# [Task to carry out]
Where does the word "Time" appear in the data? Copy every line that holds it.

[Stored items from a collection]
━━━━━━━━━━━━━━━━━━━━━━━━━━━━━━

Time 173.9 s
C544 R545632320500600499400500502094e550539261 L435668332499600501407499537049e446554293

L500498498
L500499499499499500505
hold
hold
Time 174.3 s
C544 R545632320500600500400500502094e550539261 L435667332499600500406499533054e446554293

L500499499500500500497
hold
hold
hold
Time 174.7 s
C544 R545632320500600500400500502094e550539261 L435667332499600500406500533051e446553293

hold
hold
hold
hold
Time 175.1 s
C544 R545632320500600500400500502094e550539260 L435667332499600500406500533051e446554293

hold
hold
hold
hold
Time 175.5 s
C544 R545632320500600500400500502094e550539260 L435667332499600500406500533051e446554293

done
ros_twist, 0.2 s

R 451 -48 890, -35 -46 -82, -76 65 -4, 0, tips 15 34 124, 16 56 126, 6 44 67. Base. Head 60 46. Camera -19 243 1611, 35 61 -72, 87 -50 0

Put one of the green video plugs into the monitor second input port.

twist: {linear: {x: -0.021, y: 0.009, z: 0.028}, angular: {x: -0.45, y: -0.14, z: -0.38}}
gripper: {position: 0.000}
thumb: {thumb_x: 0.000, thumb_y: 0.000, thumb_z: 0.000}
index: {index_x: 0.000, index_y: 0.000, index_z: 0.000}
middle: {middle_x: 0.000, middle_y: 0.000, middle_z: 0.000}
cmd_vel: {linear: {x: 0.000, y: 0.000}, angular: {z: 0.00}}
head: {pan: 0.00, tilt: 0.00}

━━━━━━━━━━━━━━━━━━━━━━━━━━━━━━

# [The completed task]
Time 173.9 s
Time 174.3 s
Time 174.7 s
Time 175.1 s
Time 175.5 s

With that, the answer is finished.